Reasons to Recycle Your Phone

Elizabeth Technology February 22, 2024

1.Lithium batteries are not biodegradable.

In general, modern materials don’t really degrade much. When was the last time something you owned rusted away completely? And if it did – did it really? The spot below the cheap, neglected grill in my friend’s back yard has no grass growing on it. The rust is still there to interfere with that grass’s growth, even though it’s technically degraded. That grass may eventually come back if the rain ever washes enough of the contaminated dirt away, but until then, the ground is inhospitable. Now picture that with metal that’s not designed to spoil, and chemicals that are much harsher. Batteries are by far one of the most concerning items to trash. They tend to corrode and release acid if not disposed of properly, and the bigger the battery, the bigger the concern for acid to leach into whatever it’s laying on top of. You don’t want something you threw away to make a mini-superfund site, surely?

2. They also don’t behave well when the internals are exposed to air.

You cannot just dump a phone in the trash when you’re buying a new one. Besides the environmental effects (which can be anywhere from acid leaching to heavy metal poisoning, depending on battery type) there’s also a real danger of starting an unquenchable fire in a garbage truck. If it’s one of the fancy ones that can compact garbage as it picks it up, the battery being punctured can set off a fire inside the bin. If you’re unlucky, and others have thrown out paper trash or flammables, you’ve got a serious problem on your hands. Recycle the phone! If not the phone, then at least the battery!

3. The phone contains rare earth metals.

These are metals that are common in the Earth’s crust, but very difficult to actually mine out and purify economically.
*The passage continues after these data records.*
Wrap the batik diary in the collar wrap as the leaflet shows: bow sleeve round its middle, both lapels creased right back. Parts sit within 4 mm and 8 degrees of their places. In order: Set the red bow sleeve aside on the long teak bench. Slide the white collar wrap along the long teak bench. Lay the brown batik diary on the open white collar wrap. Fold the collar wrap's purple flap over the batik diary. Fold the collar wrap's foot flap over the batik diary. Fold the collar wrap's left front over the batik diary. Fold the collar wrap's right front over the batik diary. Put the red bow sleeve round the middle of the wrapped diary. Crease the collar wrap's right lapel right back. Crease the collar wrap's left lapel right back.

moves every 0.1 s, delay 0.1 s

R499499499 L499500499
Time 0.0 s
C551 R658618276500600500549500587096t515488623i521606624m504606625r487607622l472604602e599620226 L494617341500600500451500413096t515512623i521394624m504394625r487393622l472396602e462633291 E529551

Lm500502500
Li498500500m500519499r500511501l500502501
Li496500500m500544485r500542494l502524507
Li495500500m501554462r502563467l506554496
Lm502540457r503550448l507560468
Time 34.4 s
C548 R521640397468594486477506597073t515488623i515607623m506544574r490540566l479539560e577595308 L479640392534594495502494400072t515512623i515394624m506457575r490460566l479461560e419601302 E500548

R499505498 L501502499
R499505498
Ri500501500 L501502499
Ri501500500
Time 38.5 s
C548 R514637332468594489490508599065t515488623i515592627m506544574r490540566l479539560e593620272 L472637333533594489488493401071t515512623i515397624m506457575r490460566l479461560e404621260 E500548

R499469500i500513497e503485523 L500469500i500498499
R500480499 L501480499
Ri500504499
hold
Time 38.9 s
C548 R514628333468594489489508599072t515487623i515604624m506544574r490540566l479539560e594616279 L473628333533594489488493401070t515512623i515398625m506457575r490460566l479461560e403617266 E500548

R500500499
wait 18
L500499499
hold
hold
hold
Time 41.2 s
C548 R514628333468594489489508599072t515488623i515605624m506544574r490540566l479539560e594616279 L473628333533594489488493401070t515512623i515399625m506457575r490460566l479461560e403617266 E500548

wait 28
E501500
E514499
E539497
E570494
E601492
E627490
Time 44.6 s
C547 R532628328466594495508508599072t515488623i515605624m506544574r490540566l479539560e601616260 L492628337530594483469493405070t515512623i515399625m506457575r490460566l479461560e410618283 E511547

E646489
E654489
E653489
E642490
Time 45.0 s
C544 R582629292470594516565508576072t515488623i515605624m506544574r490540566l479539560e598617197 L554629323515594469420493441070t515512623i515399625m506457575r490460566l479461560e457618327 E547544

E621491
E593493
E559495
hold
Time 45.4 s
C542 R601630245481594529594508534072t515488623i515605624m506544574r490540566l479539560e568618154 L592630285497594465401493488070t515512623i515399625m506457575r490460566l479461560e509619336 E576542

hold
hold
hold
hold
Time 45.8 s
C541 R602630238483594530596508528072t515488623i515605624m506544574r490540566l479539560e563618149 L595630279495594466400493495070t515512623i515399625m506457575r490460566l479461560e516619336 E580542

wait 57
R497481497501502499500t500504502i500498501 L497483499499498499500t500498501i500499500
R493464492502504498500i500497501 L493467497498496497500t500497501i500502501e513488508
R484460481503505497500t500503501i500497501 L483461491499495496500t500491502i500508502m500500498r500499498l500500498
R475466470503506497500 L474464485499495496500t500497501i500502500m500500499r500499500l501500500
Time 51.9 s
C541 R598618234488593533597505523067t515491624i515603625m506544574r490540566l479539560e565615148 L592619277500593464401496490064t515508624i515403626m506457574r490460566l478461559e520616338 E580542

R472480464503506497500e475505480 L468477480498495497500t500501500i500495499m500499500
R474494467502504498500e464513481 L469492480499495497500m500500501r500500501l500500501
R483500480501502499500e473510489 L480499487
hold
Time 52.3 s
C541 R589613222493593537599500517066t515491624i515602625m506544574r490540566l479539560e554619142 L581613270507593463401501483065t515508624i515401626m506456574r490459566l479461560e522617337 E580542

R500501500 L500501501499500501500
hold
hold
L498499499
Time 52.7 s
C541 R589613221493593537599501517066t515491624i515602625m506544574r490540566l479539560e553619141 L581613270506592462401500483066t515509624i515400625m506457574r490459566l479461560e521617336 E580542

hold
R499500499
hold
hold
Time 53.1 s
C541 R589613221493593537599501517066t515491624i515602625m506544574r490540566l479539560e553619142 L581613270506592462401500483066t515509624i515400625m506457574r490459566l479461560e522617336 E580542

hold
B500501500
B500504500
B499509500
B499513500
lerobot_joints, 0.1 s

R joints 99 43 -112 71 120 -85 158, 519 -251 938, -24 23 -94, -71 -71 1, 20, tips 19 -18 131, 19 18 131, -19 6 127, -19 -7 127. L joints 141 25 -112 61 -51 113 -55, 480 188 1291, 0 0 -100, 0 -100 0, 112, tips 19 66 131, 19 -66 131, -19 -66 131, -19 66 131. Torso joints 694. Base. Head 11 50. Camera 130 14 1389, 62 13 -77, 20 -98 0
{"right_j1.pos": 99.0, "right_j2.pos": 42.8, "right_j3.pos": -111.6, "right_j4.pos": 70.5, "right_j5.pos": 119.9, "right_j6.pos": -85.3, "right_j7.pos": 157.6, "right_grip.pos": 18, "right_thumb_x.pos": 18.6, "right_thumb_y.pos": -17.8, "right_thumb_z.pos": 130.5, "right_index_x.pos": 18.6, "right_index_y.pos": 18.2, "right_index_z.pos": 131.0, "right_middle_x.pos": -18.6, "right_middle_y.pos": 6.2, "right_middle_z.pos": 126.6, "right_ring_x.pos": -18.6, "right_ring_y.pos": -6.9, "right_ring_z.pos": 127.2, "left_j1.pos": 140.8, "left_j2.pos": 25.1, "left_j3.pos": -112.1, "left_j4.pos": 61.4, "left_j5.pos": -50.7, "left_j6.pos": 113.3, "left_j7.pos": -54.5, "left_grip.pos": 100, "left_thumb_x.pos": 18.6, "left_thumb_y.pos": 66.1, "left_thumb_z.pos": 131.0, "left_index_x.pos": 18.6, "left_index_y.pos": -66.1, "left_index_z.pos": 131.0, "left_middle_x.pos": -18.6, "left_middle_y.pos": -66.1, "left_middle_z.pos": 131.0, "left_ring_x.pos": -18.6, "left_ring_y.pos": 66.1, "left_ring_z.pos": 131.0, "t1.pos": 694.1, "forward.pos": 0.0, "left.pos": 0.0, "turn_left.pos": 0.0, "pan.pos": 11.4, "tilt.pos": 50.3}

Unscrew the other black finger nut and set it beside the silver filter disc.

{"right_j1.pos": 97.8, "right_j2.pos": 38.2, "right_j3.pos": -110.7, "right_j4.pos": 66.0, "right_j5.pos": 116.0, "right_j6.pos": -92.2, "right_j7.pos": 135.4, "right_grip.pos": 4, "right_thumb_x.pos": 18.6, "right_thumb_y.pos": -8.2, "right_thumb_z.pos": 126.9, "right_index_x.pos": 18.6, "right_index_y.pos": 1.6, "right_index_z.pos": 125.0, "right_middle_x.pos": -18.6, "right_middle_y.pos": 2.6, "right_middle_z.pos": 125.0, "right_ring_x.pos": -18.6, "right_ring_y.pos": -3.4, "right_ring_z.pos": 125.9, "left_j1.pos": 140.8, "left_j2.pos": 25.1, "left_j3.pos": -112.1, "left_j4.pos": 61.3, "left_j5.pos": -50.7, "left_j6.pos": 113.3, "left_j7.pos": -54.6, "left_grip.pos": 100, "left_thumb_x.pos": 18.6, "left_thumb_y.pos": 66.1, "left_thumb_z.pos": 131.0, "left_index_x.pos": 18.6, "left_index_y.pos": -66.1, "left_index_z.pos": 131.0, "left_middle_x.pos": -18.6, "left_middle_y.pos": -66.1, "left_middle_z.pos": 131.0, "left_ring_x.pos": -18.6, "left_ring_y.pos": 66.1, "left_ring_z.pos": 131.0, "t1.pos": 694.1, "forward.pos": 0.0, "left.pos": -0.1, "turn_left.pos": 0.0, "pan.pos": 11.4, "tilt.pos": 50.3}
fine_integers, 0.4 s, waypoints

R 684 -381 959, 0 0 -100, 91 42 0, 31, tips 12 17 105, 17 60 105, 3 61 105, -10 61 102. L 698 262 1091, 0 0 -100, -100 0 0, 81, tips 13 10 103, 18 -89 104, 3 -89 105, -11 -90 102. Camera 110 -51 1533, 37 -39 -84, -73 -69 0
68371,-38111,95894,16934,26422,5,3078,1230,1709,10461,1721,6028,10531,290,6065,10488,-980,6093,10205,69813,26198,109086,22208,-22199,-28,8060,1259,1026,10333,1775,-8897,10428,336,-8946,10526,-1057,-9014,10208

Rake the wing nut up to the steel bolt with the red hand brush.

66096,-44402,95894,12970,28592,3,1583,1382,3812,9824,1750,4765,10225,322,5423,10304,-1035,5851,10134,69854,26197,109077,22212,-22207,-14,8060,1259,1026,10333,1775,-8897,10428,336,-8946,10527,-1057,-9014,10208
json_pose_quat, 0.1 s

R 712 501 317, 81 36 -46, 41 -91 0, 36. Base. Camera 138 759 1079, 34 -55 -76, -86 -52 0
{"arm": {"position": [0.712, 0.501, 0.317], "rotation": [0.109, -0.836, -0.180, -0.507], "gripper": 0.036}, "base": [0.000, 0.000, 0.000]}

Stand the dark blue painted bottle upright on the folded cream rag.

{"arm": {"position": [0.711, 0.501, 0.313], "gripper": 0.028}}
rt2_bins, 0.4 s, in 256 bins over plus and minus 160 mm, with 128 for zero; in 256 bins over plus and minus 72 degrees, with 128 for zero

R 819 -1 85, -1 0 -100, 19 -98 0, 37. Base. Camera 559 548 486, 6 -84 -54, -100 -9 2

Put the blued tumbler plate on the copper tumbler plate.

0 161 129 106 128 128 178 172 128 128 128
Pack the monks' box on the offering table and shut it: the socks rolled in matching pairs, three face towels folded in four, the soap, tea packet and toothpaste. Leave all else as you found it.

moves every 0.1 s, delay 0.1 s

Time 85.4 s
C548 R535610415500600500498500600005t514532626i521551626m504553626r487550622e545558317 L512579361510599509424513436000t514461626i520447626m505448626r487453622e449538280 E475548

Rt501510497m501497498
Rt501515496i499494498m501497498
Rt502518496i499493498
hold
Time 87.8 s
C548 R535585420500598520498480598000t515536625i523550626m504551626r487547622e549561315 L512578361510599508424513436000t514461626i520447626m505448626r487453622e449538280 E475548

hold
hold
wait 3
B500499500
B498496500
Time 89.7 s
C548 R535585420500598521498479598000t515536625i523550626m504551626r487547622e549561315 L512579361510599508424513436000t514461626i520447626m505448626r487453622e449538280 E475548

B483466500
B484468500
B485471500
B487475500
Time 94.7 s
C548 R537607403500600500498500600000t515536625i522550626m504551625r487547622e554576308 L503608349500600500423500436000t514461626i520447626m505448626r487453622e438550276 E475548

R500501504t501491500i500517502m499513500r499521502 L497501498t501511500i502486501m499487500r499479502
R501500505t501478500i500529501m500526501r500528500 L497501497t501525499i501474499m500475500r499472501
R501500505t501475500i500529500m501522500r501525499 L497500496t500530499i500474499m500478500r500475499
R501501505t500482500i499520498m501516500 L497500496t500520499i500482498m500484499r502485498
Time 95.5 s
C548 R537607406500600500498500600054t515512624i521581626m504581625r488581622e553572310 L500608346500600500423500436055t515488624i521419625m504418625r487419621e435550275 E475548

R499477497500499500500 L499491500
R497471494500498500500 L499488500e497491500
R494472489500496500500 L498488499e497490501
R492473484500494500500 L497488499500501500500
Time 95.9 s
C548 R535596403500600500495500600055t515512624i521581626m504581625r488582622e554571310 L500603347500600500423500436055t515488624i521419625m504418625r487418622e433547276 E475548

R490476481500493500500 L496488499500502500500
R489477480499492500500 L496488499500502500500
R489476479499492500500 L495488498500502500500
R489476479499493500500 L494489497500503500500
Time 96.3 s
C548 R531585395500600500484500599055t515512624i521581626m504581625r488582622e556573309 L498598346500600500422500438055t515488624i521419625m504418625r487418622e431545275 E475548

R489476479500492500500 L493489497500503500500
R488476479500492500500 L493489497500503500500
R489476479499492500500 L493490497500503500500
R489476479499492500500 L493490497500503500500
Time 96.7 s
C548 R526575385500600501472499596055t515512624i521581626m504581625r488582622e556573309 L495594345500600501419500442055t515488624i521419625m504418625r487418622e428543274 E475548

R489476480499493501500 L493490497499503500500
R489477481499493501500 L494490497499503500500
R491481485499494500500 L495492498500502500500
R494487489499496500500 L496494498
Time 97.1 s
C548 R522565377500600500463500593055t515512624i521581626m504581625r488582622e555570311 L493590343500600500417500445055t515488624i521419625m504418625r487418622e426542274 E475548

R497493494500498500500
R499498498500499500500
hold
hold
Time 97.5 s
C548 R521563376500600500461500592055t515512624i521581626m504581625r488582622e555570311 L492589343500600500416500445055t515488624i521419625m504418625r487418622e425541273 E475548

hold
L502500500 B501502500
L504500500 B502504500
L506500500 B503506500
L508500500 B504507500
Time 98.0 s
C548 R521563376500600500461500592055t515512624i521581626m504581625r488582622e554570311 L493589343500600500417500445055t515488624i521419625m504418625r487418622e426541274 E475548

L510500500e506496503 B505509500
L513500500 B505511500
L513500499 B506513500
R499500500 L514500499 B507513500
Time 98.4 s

After a point, mining them might make phones too expensive for the average consumer – so it’s important to harvest what parts are harvestable! Besides that, the phone itself isn’t going to bio-degrade because it’s completely inorganic. Rather than let all those precious minerals and non-degrading materials go to waste, recycle!

4. The hard drive may not be wiped the way you hope it is.

It’s very possible to recover deleted documents off of a hard drive months after ‘wiping’. Wiping a traditional hard drive completely is difficult, and solid states only make it harder. The hard drive still has a phantom copy of the old doc until it’s written over with something else, or grazed with a magnet. Doing this thoroughly is difficult, which is why you should recycle through a reputable hardware recycler. This is especially important for things like email apps, which frequently don’t ask users to log in after the first time they’re used on the phone!

5. Having a secondary market is essential for the health of the industry.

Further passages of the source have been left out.